Polars Essentials
This comprehensive course is designed for data professionals and enthusiasts looking to master the Polars library, a high-performance data manipulation and analysis tool in Python. Polars Essentials is structured into two, two-hour segments, each covering critical aspects of working with data in Polars.
Prerequisites
Participants should have intermediate-level Python programming skills and prior experience using standard Python tools for data analysis (notably NumPy, Pandas, Scikit-Learn, Jupyter).
Learning Objectives
Data Structures and Creation
- Understand the core data structures in Polars: Learn the characteristics and uses of DataFrames and Series, the primary data structures in Polars, for efficient columnar data manipulation.
- Create Polars DataFrames: Master various methods to instantiate DataFrames using Python data structures and by loading data from different file formats such as CSV, JSON, Parquet, as well as streaming data sources.
Data Manipulation and High-Performance Analysis
- Manipulate data using Polars: Develop the ability to perform essential DataFrame operations, including filtering, aggregation, sorting, and groupby, to manipulate and analyze data effectively.
- Handle different data types and missing data: Gain proficiency in managing various data types (Numerical, String, Categorical, List, Struct, and Object) and learn strategies for addressing missing data (nan vs. null).
- Optimize data analysis with advanced features: Learn how to use Polars’ high-performance features, such as lazy evaluation, multithreading, and streaming data processing, to enhance analysis efficiency.
- Apply statistical and window functions: Acquire the skills to perform advanced data analysis using Polars’ built-in statistical and window functions for insightful data exploration.
- Debug and profile Polars queries: Understand the tools and techniques for debugging and profiling Polars queries to optimize performance and troubleshoot issues.
Time Series Analysis
- Work with datetime operations in Polars: Become proficient in handling datetime data, including creation, parsing, and performing operations like comparisons and extractions, within Polars.

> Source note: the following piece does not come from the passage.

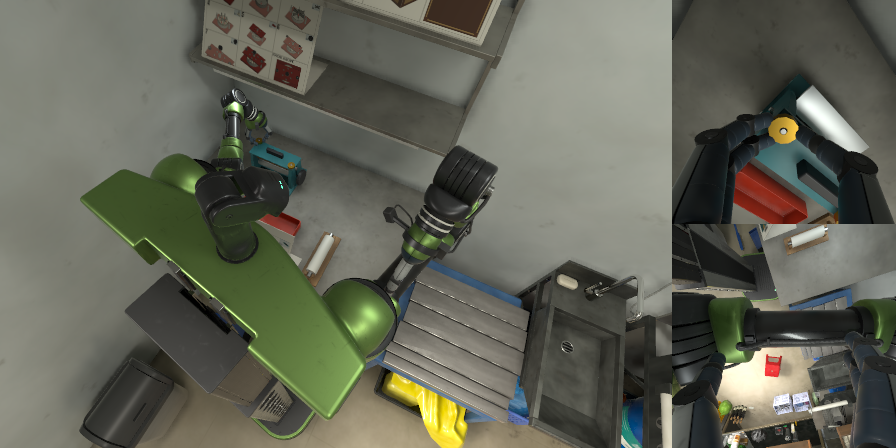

- Conduct advanced time series analysis: Learn how to apply time series-specific operations such as resampling, rolling-window calculations, and cross-time-zone comparisons to analyze temporal data effectively.
Interoperability and Application
- Integrate Polars with other Python libraries: Understand how to seamlessly use Polars in conjunction with other popular data science libraries such as Pandas, Arrow, Numba, and plotting libraries like Matplotlib, to enhance data analysis workflows.
By participating in this course, participants will be well-equipped to harness the power of Polars for a wide range of data analysis and manipulation tasks, making them valuable assets in any data-driven organization or project.
Instructor Bio
Marco Gorelli is a core dev of pandas and Polars and works at Quansight Labs as Senior Software Engineer. He also consults and trains clients professionally on Polars. He has also written the first Polars Plugins Tutorial and has taught Polars Plugins to clients.He has a background in Mathematics and holds an MSc from the University of Oxford, and was one of the prize winners in the M6 Forecasting Competition (2nd place overall Q1).